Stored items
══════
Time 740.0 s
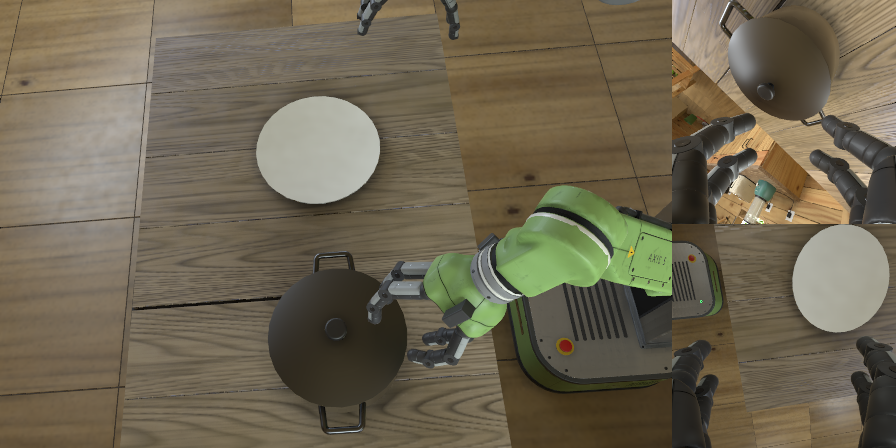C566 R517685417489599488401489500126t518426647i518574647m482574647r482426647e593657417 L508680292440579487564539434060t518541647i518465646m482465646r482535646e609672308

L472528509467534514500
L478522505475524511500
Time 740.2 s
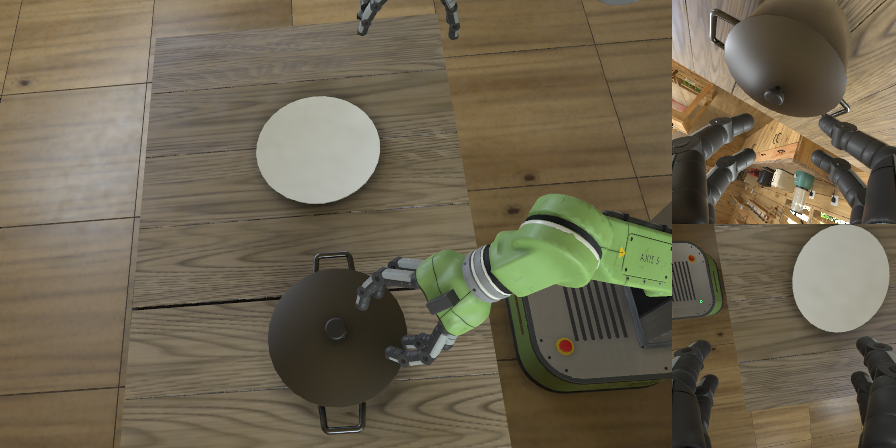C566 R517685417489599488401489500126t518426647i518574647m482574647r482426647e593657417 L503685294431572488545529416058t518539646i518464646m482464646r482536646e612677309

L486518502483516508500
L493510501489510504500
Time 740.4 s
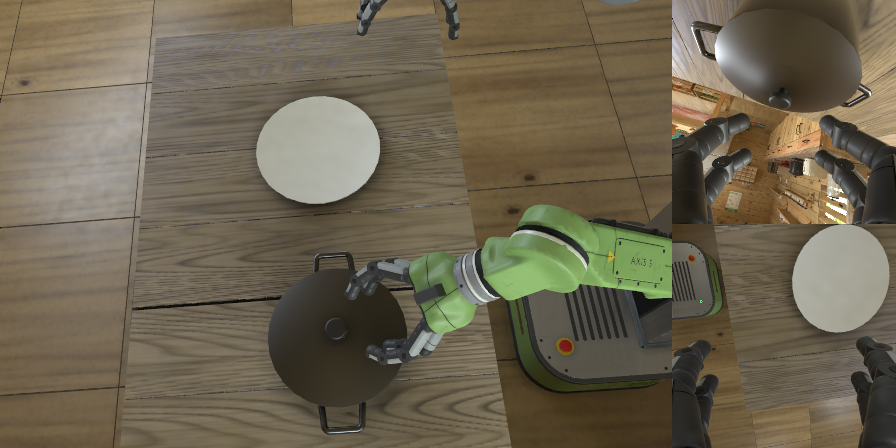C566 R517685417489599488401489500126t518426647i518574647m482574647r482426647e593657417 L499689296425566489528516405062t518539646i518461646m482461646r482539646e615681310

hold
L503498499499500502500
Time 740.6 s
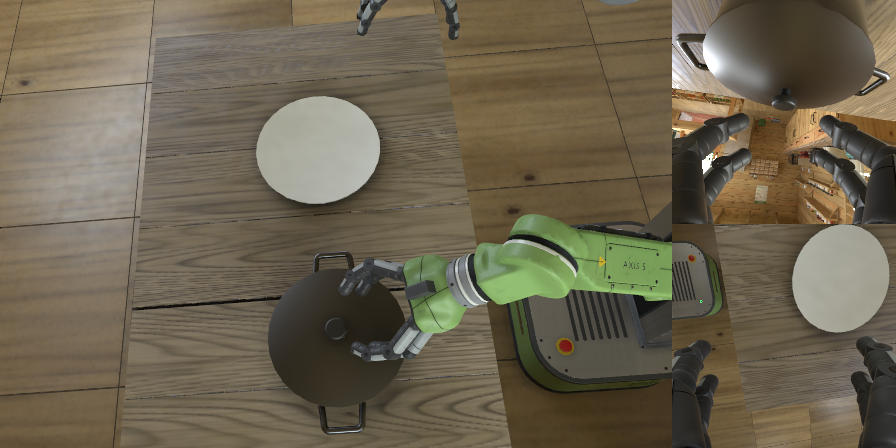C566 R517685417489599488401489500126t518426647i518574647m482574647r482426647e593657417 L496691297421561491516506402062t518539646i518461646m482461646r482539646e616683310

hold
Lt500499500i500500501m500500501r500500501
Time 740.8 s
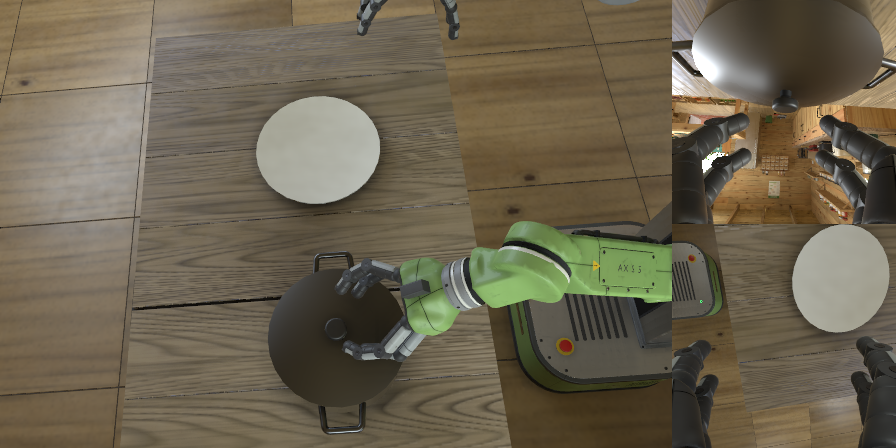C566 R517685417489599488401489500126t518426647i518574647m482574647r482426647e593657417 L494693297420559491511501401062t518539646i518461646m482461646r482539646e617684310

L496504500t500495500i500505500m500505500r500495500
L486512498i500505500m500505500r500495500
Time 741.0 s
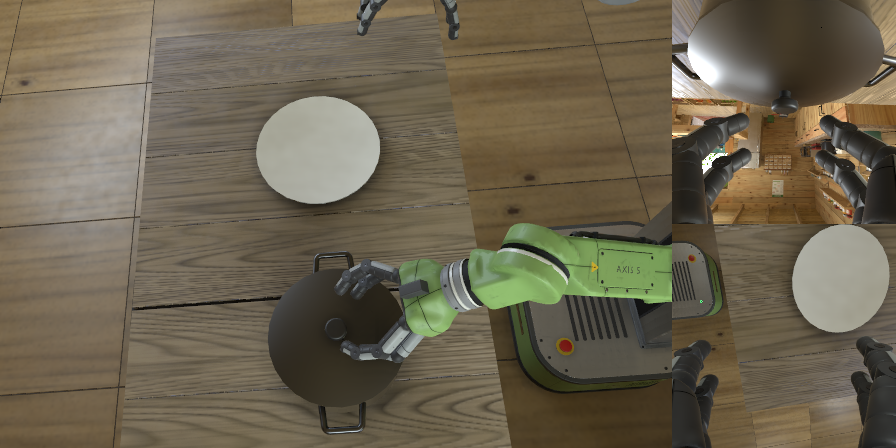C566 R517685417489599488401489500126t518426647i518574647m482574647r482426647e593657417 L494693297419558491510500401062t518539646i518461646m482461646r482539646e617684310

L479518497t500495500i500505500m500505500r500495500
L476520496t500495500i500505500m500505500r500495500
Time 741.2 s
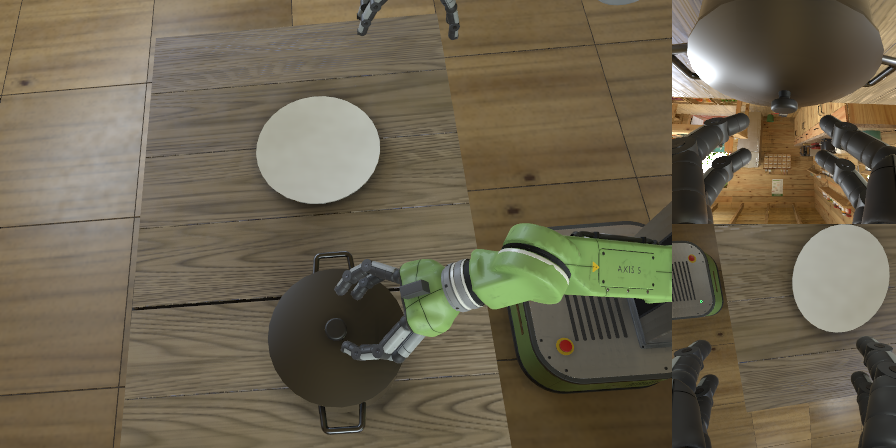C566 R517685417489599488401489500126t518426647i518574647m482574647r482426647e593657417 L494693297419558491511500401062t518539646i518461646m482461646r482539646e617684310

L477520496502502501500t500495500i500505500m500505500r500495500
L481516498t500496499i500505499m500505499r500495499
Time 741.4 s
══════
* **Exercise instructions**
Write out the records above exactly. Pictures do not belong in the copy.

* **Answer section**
Time 740.0 s
C566 R517685417489599488401489500126t518426647i518574647m482574647r482426647e593657417 L508680292440579487564539434060t518541647i518465646m482465646r482535646e609672308

L472528509467534514500
L478522505475524511500
Time 740.2 s
C566 R517685417489599488401489500126t518426647i518574647m482574647r482426647e593657417 L503685294431572488545529416058t518539646i518464646m482464646r482536646e612677309

L486518502483516508500
L493510501489510504500
Time 740.4 s
C566 R517685417489599488401489500126t518426647i518574647m482574647r482426647e593657417 L499689296425566489528516405062t518539646i518461646m482461646r482539646e615681310

hold
L503498499499500502500
Time 740.6 s
C566 R517685417489599488401489500126t518426647i518574647m482574647r482426647e593657417 L496691297421561491516506402062t518539646i518461646m482461646r482539646e616683310

hold
Lt500499500i500500501m500500501r500500501
Time 740.8 s
C566 R517685417489599488401489500126t518426647i518574647m482574647r482426647e593657417 L494693297420559491511501401062t518539646i518461646m482461646r482539646e617684310

L496504500t500495500i500505500m500505500r500495500
L486512498i500505500m500505500r500495500
Time 741.0 s
C566 R517685417489599488401489500126t518426647i518574647m482574647r482426647e593657417 L494693297419558491510500401062t518539646i518461646m482461646r482539646e617684310

L479518497t500495500i500505500m500505500r500495500
L476520496t500495500i500505500m500505500r500495500
Time 741.2 s
C566 R517685417489599488401489500126t518426647i518574647m482574647r482426647e593657417 L494693297419558491511500401062t518539646i518461646m482461646r482539646e617684310

L477520496502502501500t500495500i500505500m500505500r500495500
L481516498t500496499i500505499m500505499r500495499
Time 741.4 s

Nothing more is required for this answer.